Friday, September 26, 2008

Blue Jays Preview Review

This was the Blue Jays preview I wrote back in April, before this blog existed.

It was also before we knew unequivocally that Scott Rolen was done. Most everyone not named J.P. suspected as much, now we know for sure. Thank goodness we only owe him $24M over the next two years.

I clearly dismissed Tampa Bay but I'm not sure how many people correctly picked the baby Rays to contend. And maybe Britney is bouncing back. Who knew?

April 1/08

Every year it feels more and more like I'm cheering against the RedSox and Yanks, and less for the Blue Jays. Maybe I shouldn't say less, it's just that hope no longer springs eternal. At least not in the AL East.

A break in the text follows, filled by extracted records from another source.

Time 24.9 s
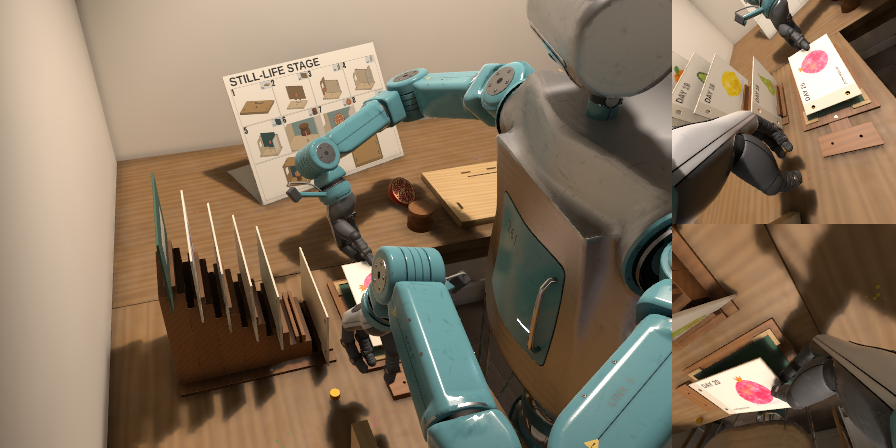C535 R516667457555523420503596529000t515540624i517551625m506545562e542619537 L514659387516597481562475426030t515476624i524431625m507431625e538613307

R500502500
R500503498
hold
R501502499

Going into the season most Jays fans realize that we need a perfect storm to make the playoffs. And even when that perfect storm presents itself (2006), most of our guys will probably get injured along the way. Or end up fighting the manager.

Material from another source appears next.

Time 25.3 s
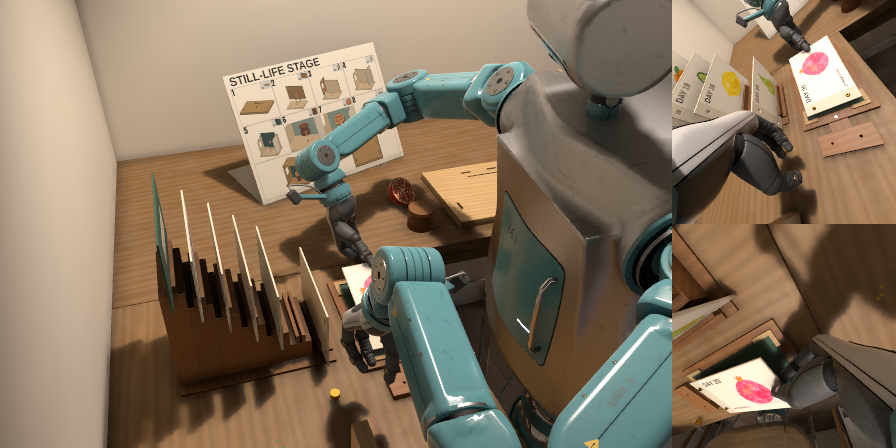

The GM is a magician, no question about it. He came here seven years ago when Toronto was firmly entrenched in 3rd in the AL East. As I type this, Toronto has the look of a 3rd place team for the 2008 season. In the time between now and when Mr.Riccardi arrived, the Jays have been almost exclusively in 3rd. Well done JP, you've really raised the bar.

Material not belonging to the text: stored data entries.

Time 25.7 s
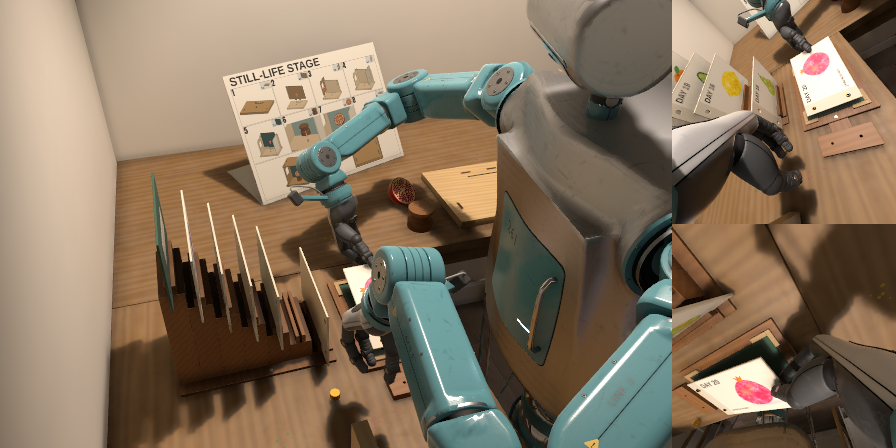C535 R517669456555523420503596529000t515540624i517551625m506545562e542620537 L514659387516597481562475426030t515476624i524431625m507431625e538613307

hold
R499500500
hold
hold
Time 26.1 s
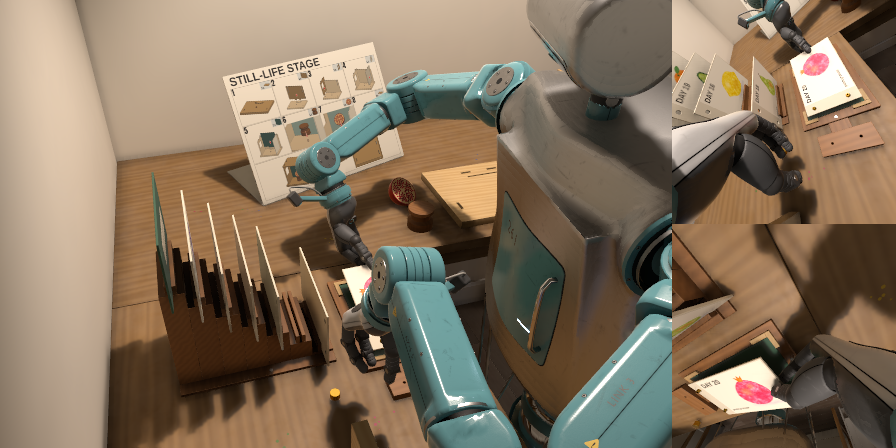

I guess I could pretend to be optimistic, but I fancy myself more of a realist. And this is what I know: a $200 million roster and a $160 million roster, armed with extra wiggle room if needed, are almost always better than a $90 million roster. The notable exception would be if that $90 million roster was young and improving. I'm not sure that Frank Thomas, Matt Stairs and Greg Zaun fit that description.

Bright spots? Sure. The pitching staff figures to be one of the best in baseball. In Halladay, Burnett, McGowan and Marcum, Toronto has one of the deepest starting rotations in the majors, and when BJ Ryan returns the bullpen will feature a number of quality arms. But the line-up is still extremely one-dimensional. While the rest of the league moves forward with youth, defence and speed, the Jays are once again built for the steroid era. This team would look great in 1998. Unfortunately for us (and Britney Spears), it's 2008.

There's been a lot of talk about the overall depth of the roster, about how Toronto is two-deep at many positions and thus insulated against injury better than in the past. To this I respond: if Marco Scutaro, John Macdonald, Shannon Stewart and Rod Barajas are depth and insurance, our farm system is in absolute shambles.

This is the part of the preview where I try to applaud the Glaus for Rolen trade, but it already feels like I'm going thru the motions on it. Swapping two broken-down former all-stars on the downside of their careers? Yawn. When you factor in how much Rolen and his former manager hated each other, you would think Rolen is set up perfectly for a bounceback season. Then you take the goggles off and realize he's already on the DL, and is probably making room for AJ.

What it all boils down to is this: perhaps the best part of the winter for the Jays was when Johan Santana ended up going to the Mets, staying out of the AL East. Small victories.